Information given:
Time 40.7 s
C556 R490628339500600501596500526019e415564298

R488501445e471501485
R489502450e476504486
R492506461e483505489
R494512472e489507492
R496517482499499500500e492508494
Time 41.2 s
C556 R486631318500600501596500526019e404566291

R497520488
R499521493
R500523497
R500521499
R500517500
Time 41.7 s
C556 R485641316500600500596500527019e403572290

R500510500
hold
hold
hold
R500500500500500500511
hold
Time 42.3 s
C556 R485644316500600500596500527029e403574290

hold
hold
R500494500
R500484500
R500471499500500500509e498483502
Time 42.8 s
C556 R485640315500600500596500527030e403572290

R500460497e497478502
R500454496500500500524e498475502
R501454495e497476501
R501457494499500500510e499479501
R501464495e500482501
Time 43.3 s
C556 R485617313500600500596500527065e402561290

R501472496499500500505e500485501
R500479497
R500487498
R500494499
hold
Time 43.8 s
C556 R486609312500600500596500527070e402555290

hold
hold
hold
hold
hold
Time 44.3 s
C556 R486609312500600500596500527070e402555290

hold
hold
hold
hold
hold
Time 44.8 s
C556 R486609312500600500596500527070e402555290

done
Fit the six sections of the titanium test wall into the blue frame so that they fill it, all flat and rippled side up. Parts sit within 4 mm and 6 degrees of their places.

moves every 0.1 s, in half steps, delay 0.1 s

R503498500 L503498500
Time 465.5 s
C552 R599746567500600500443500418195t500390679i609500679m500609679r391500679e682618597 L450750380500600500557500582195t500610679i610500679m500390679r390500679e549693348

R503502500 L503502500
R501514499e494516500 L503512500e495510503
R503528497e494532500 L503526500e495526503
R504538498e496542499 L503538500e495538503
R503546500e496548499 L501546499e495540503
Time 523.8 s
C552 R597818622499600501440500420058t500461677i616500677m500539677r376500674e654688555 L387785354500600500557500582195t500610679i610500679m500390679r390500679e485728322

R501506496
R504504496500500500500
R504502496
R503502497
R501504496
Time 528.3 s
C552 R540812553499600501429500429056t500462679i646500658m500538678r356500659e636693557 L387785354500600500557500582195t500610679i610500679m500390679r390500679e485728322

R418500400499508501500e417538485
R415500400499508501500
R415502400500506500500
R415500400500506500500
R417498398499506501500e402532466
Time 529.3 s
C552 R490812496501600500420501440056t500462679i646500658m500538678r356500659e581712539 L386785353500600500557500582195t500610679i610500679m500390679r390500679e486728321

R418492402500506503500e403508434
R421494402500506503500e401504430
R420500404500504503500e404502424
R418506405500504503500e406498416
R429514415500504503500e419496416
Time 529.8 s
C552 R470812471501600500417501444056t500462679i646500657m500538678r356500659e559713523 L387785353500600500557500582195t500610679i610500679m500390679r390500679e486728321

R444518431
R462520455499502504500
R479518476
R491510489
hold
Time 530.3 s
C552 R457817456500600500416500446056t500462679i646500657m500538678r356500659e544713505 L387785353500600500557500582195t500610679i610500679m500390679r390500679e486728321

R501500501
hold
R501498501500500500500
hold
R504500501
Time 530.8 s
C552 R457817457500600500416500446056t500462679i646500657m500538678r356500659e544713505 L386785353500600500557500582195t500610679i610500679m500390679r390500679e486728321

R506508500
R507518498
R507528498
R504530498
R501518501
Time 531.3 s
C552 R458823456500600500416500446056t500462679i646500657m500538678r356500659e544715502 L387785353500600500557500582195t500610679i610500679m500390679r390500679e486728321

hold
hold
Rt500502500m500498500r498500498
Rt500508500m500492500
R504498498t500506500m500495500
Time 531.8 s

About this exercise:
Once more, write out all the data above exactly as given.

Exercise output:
Time 40.7 s
C556 R490628339500600501596500526019e415564298

R488501445e471501485
R489502450e476504486
R492506461e483505489
R494512472e489507492
R496517482499499500500e492508494
Time 41.2 s
C556 R486631318500600501596500526019e404566291

R497520488
R499521493
R500523497
R500521499
R500517500
Time 41.7 s
C556 R485641316500600500596500527019e403572290

R500510500
hold
hold
hold
R500500500500500500511
hold
Time 42.3 s
C556 R485644316500600500596500527029e403574290

hold
hold
R500494500
R500484500
R500471499500500500509e498483502
Time 42.8 s
C556 R485640315500600500596500527030e403572290

R500460497e497478502
R500454496500500500524e498475502
R501454495e497476501
R501457494499500500510e499479501
R501464495e500482501
Time 43.3 s
C556 R485617313500600500596500527065e402561290

R501472496499500500505e500485501
R500479497
R500487498
R500494499
hold
Time 43.8 s
C556 R486609312500600500596500527070e402555290

hold
hold
hold
hold
hold
Time 44.3 s
C556 R486609312500600500596500527070e402555290

hold
hold
hold
hold
hold
Time 44.8 s
C556 R486609312500600500596500527070e402555290

done
Fit the six sections of the titanium test wall into the blue frame so that they fill it, all flat and rippled side up. Parts sit within 4 mm and 6 degrees of their places.

moves every 0.1 s, in half steps, delay 0.1 s

R503498500 L503498500
Time 465.5 s
C552 R599746567500600500443500418195t500390679i609500679m500609679r391500679e682618597 L450750380500600500557500582195t500610679i610500679m500390679r390500679e549693348

R503502500 L503502500
R501514499e494516500 L503512500e495510503
R503528497e494532500 L503526500e495526503
R504538498e496542499 L503538500e495538503
R503546500e496548499 L501546499e495540503
Time 523.8 s
C552 R597818622499600501440500420058t500461677i616500677m500539677r376500674e654688555 L387785354500600500557500582195t500610679i610500679m500390679r390500679e485728322

R501506496
R504504496500500500500
R504502496
R503502497
R501504496
Time 528.3 s
C552 R540812553499600501429500429056t500462679i646500658m500538678r356500659e636693557 L387785354500600500557500582195t500610679i610500679m500390679r390500679e485728322

R418500400499508501500e417538485
R415500400499508501500
R415502400500506500500
R415500400500506500500
R417498398499506501500e402532466
Time 529.3 s
C552 R490812496501600500420501440056t500462679i646500658m500538678r356500659e581712539 L386785353500600500557500582195t500610679i610500679m500390679r390500679e486728321

R418492402500506503500e403508434
R421494402500506503500e401504430
R420500404500504503500e404502424
R418506405500504503500e406498416
R429514415500504503500e419496416
Time 529.8 s
C552 R470812471501600500417501444056t500462679i646500657m500538678r356500659e559713523 L387785353500600500557500582195t500610679i610500679m500390679r390500679e486728321

R444518431
R462520455499502504500
R479518476
R491510489
hold
Time 530.3 s
C552 R457817456500600500416500446056t500462679i646500657m500538678r356500659e544713505 L387785353500600500557500582195t500610679i610500679m500390679r390500679e486728321

R501500501
hold
R501498501500500500500
hold
R504500501
Time 530.8 s
C552 R457817457500600500416500446056t500462679i646500657m500538678r356500659e544713505 L386785353500600500557500582195t500610679i610500679m500390679r390500679e486728321

R506508500
R507518498
R507528498
R504530498
R501518501
Time 531.3 s
C552 R458823456500600500416500446056t500462679i646500657m500538678r356500659e544715502 L387785353500600500557500582195t500610679i610500679m500390679r390500679e486728321

hold
hold
Rt500502500m500498500r498500498
Rt500508500m500492500
R504498498t500506500m500495500
Time 531.8 s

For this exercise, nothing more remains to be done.